Un modèle d’autonomisation économique dans le nord du pays
Dans les villages de Nkokloa (Bitam) et Minvoul, au Gabon, des centaines de femmes ont mis en place des activités agricoles génératrices de revenus significatifs grâce au soutien du Fonds « La Francophonie avec Elles ». Ces initiatives témoignent d’un enjeu majeur en Afrique de l’Ouest : transformer l’agriculture vivrière en source de revenus durables pour les femmes rurales.
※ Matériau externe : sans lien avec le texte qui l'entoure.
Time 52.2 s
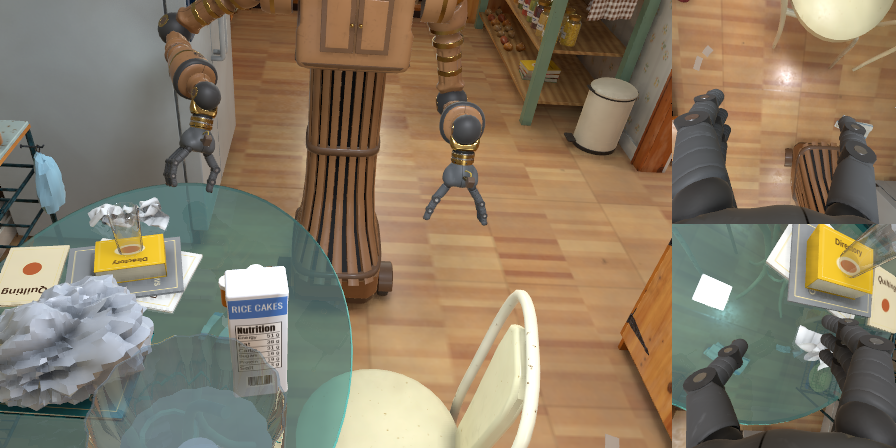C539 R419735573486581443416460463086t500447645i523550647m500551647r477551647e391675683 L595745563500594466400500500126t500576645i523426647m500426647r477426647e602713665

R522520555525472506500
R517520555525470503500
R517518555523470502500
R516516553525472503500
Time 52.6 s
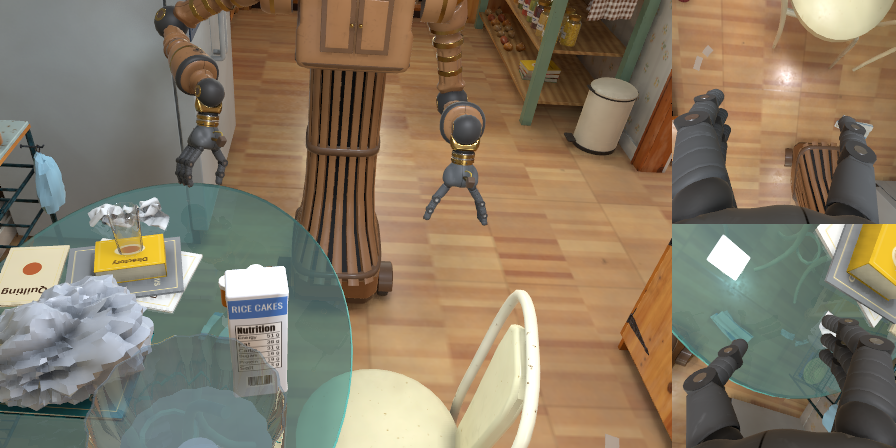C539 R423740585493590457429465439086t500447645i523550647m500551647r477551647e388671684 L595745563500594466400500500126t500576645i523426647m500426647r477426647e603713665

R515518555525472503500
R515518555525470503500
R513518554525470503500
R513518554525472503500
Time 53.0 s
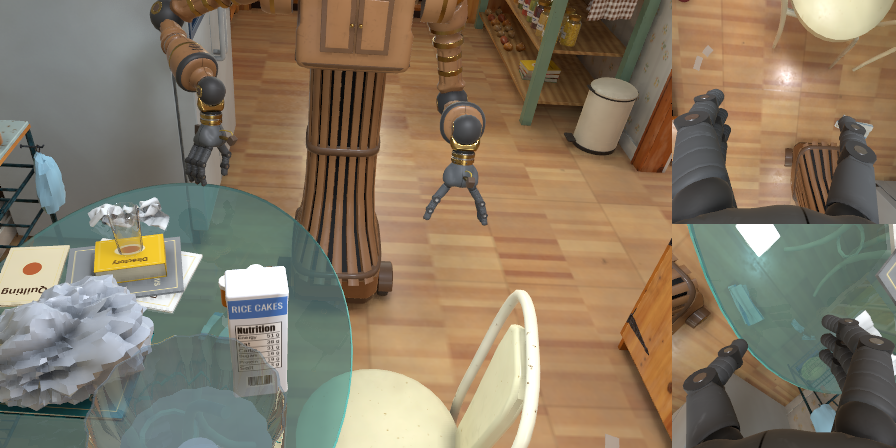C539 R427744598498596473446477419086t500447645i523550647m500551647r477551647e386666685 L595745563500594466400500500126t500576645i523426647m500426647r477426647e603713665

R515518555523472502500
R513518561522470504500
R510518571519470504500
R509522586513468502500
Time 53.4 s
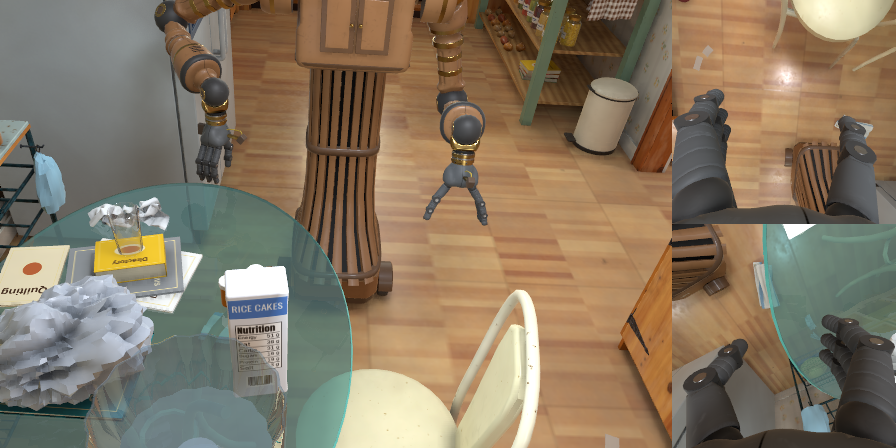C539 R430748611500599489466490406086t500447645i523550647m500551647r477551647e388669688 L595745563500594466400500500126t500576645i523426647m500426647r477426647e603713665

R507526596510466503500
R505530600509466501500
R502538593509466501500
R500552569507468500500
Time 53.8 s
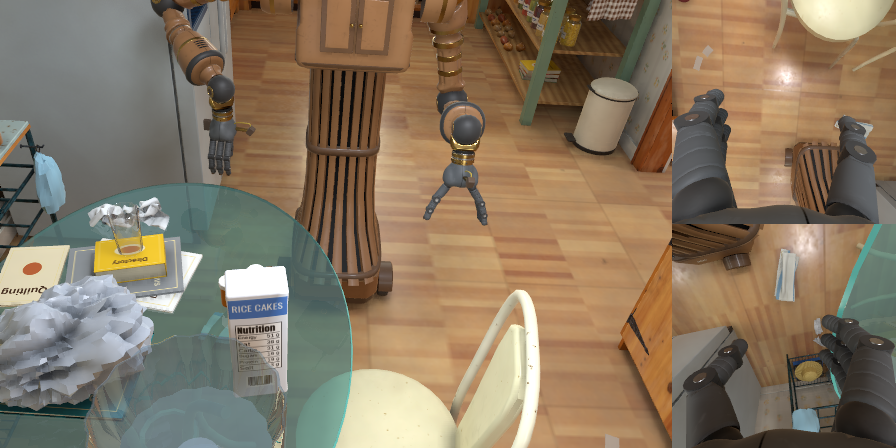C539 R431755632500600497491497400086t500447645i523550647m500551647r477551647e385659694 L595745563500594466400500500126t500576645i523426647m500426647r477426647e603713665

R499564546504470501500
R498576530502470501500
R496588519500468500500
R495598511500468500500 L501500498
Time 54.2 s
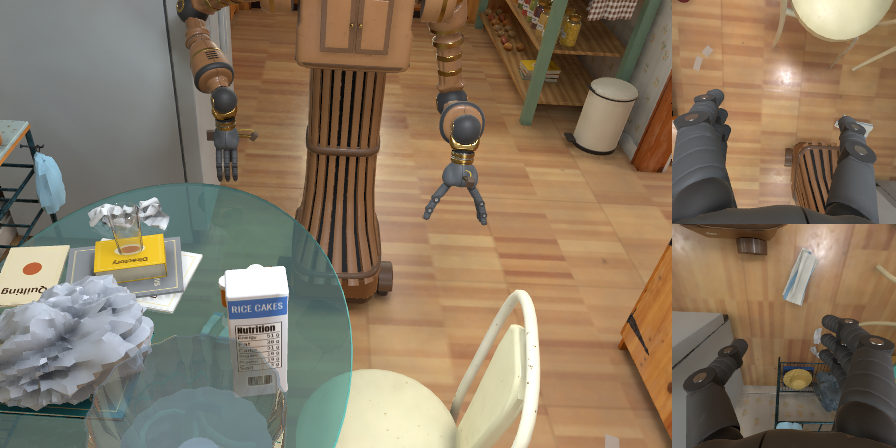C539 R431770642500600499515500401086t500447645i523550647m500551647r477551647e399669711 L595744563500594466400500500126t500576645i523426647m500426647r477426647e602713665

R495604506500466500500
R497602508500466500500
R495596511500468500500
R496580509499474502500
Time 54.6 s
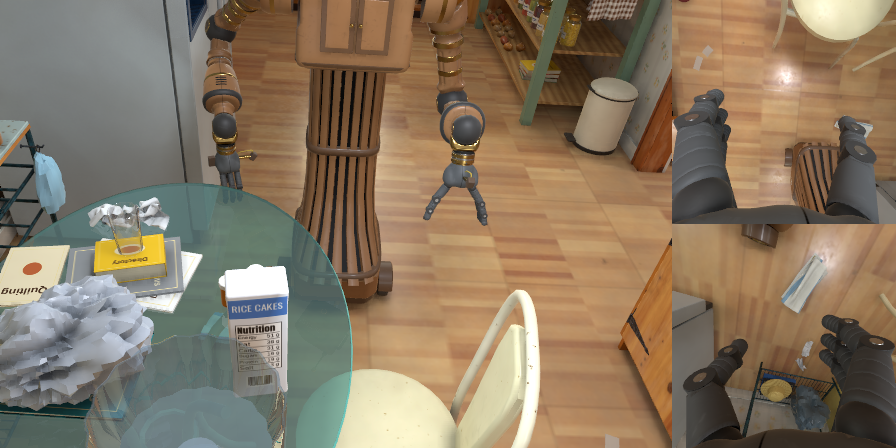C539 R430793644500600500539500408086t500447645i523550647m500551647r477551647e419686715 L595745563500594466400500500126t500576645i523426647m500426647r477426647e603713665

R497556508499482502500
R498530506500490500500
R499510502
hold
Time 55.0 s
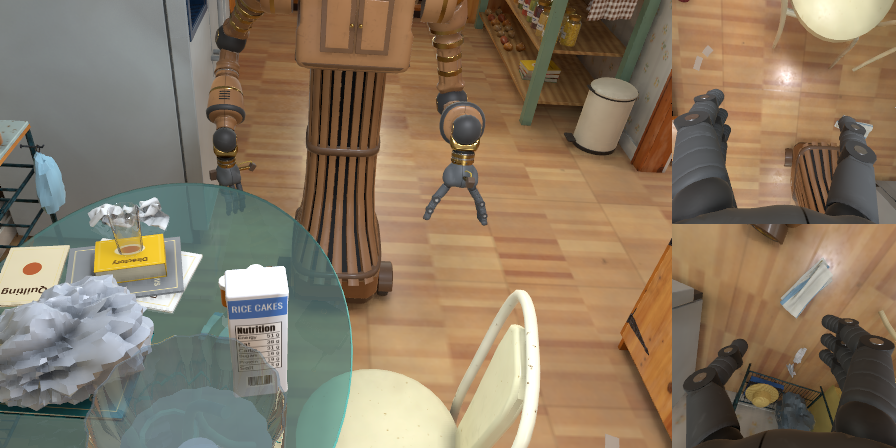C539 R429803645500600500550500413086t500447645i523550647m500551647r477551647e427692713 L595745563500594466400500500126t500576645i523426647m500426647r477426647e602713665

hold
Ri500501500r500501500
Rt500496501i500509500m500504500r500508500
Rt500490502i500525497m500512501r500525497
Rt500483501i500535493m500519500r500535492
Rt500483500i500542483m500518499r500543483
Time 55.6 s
Le modèle déployé repose sur trois piliers : la formation technique, l’accès à des intrants améliorés, et l’accompagnement collectif par des coopératives. À Nkokloa, les femmes cultivent désormais du manioc et de la banane plantain dans le cadre d’une coopérative structurée, encadrées par le Centre d’Étude et d’Appui au Développement Local (CEAD). Selon les résultats observés, cette structuration permet aux productrices de tripler leurs revenus mensuels, passant de 50 000 à 150 000 FCFA — soit une augmentation mensuelle de 100 000 FCFA (environ 150 euros).
Des chiffres qui parlent : l’impact macroéconomique
À l’échelle locale, cette progression n’est pas anodine. Pour une femme gabonaise en milieu rural, cette hausse de revenu représente une transformation concrète : meilleure nutrition familiale, accès accru à l’éducation des enfants, constitution d’épargne, et investissement dans des activités complémentaires. Une bénéficiaire envisage déjà de développer une production de rejets de bananiers améliorés, créant ainsi une chaîne de valeur secondaire.
À Minvoul, le modèle diffère légèrement mais converge vers le même objectif : l’association de l’apiculture aux plantations de cacao crée une diversification des revenus tout en stabilisant les exploitations. Cette approche agroécologique renforce la résilience face aux chocs climatiques — un enjeu critique en Afrique centrale où la dépendance à une seule culture expose les exploitants aux risques.
Le rôle du secteur privé dans le financement du développement
Le Fonds « La Francophonie avec Elles » mobilise une participation substantielle du secteur privé. TotalEnergies, principal partenaire privé, a investi 1 275 000 euros depuis 2023, permettant de soutenir près de 3 670 femmes à travers une vingtaine de projets dans l’espace francophone. Ce mécanisme illustre un modèle hybride de développement : financements publics et privés travaillent ensemble pour atteindre des objectifs d’égalité économique.
Cet engagement soulève une question économique pertinente : comment les entreprises multinationales, notamment énergétiques, intègrent-elles les objectifs de développement inclusif dans leurs stratégies de responsabilité sociale ? Le Gabon, producteur de pétrole et de gaz, bénéficie ici de synergies où l’expertise et les moyens du secteur privé complètent l’action institutionnelle.
Des leçons pour la Guinée et l’Afrique de l’Ouest
Le modèle gabonais offre des enseignements transférables. En Guinée, où l’agriculture représente une part majeure de l’emploi féminin rural, structurer les femmes en coopératives, les former aux techniques modestes (amélioration des semences, transformation de base), et créer des chaînes de valeur courtes pourraient générer des résultats similaires. Les défis restent : accès aux marchés, infrastructure de stockage, crédit agricole adapté aux saisonnalités.
La rentabilité observée — un triplement des revenus mensuels — dépend largement de trois facteurs : l’accès à des intrants de qualité, une commercialisation organisée, et un suivi technique continu. Sans ces éléments, l’impact demeure limité.
Perspectives
Ces initiatives gabonaises alimentent un débat plus large : l’autonomisation économique des femmes n’est pas un objectif moral uniquement, mais un levier macroéconomique. Quand les femmes augmentent leurs revenus, elles réinvestissent davantage dans l’éducation, la santé et l’alimentation familiales, créant un multiplicateur économique local. Scaling ce modèle à l’échelle régionale pourrait transformer les indicateurs de pauvreté rurale en Afrique centrale et de l’Ouest.